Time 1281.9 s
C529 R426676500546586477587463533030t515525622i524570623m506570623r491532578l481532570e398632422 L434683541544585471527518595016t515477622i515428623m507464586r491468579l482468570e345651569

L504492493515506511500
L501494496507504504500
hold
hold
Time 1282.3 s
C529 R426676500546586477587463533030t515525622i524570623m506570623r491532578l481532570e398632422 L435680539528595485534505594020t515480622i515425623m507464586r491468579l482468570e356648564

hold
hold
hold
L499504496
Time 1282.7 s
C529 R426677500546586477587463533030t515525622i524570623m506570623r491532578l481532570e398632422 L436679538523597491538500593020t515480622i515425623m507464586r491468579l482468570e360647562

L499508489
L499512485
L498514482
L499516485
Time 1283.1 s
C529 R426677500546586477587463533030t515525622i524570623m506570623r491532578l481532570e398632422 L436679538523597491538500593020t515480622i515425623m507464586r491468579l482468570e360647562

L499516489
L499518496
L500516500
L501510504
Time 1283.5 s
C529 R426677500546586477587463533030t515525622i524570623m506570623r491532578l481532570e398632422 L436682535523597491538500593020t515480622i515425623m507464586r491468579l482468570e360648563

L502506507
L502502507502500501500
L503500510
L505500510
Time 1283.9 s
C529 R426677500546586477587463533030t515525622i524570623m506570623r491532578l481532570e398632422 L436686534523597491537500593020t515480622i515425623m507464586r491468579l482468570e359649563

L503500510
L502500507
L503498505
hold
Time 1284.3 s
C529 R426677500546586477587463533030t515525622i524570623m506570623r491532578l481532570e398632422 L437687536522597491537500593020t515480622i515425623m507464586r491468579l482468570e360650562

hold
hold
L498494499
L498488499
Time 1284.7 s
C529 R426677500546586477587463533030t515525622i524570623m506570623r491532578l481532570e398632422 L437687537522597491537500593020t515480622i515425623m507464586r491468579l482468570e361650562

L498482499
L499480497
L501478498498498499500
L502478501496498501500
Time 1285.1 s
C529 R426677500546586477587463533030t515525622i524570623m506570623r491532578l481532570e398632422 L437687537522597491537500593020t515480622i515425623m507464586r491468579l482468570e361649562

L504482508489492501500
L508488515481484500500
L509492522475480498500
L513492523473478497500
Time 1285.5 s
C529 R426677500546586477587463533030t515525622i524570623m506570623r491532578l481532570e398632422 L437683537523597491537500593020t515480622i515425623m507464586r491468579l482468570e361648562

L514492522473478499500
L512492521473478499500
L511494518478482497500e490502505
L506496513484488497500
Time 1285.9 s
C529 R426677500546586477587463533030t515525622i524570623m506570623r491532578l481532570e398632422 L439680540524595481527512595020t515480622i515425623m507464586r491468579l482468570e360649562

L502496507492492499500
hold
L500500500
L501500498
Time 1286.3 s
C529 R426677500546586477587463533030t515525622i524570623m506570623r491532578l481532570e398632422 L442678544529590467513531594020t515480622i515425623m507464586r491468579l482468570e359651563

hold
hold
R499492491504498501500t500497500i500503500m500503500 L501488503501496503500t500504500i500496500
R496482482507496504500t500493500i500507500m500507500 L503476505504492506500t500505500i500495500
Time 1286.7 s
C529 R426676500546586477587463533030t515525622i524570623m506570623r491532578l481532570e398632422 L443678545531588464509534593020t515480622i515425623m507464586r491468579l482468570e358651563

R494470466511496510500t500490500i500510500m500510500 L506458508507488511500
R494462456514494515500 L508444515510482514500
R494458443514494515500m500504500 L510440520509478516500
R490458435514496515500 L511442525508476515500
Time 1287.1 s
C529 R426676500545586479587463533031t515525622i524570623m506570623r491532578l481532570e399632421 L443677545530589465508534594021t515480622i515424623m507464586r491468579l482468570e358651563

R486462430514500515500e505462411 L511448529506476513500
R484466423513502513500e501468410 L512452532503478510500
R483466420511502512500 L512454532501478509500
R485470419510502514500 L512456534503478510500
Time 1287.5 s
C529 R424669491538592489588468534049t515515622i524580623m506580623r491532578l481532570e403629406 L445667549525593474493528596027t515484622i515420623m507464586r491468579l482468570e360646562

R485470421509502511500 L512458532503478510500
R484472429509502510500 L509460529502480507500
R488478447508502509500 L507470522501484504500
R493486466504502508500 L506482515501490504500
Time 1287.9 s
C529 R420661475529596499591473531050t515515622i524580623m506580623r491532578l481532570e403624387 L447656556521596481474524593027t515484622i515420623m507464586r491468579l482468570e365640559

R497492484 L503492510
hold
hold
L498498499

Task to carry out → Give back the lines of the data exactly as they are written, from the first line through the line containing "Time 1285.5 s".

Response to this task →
Time 1281.9 s
C529 R426676500546586477587463533030t515525622i524570623m506570623r491532578l481532570e398632422 L434683541544585471527518595016t515477622i515428623m507464586r491468579l482468570e345651569

L504492493515506511500
L501494496507504504500
hold
hold
Time 1282.3 s
C529 R426676500546586477587463533030t515525622i524570623m506570623r491532578l481532570e398632422 L435680539528595485534505594020t515480622i515425623m507464586r491468579l482468570e356648564

hold
hold
hold
L499504496
Time 1282.7 s
C529 R426677500546586477587463533030t515525622i524570623m506570623r491532578l481532570e398632422 L436679538523597491538500593020t515480622i515425623m507464586r491468579l482468570e360647562

L499508489
L499512485
L498514482
L499516485
Time 1283.1 s
C529 R426677500546586477587463533030t515525622i524570623m506570623r491532578l481532570e398632422 L436679538523597491538500593020t515480622i515425623m507464586r491468579l482468570e360647562

L499516489
L499518496
L500516500
L501510504
Time 1283.5 s
C529 R426677500546586477587463533030t515525622i524570623m506570623r491532578l481532570e398632422 L436682535523597491538500593020t515480622i515425623m507464586r491468579l482468570e360648563

L502506507
L502502507502500501500
L503500510
L505500510
Time 1283.9 s
C529 R426677500546586477587463533030t515525622i524570623m506570623r491532578l481532570e398632422 L436686534523597491537500593020t515480622i515425623m507464586r491468579l482468570e359649563

L503500510
L502500507
L503498505
hold
Time 1284.3 s
C529 R426677500546586477587463533030t515525622i524570623m506570623r491532578l481532570e398632422 L437687536522597491537500593020t515480622i515425623m507464586r491468579l482468570e360650562

hold
hold
L498494499
L498488499
Time 1284.7 s
C529 R426677500546586477587463533030t515525622i524570623m506570623r491532578l481532570e398632422 L437687537522597491537500593020t515480622i515425623m507464586r491468579l482468570e361650562

L498482499
L499480497
L501478498498498499500
L502478501496498501500
Time 1285.1 s
C529 R426677500546586477587463533030t515525622i524570623m506570623r491532578l481532570e398632422 L437687537522597491537500593020t515480622i515425623m507464586r491468579l482468570e361649562

L504482508489492501500
L508488515481484500500
L509492522475480498500
L513492523473478497500
Time 1285.5 s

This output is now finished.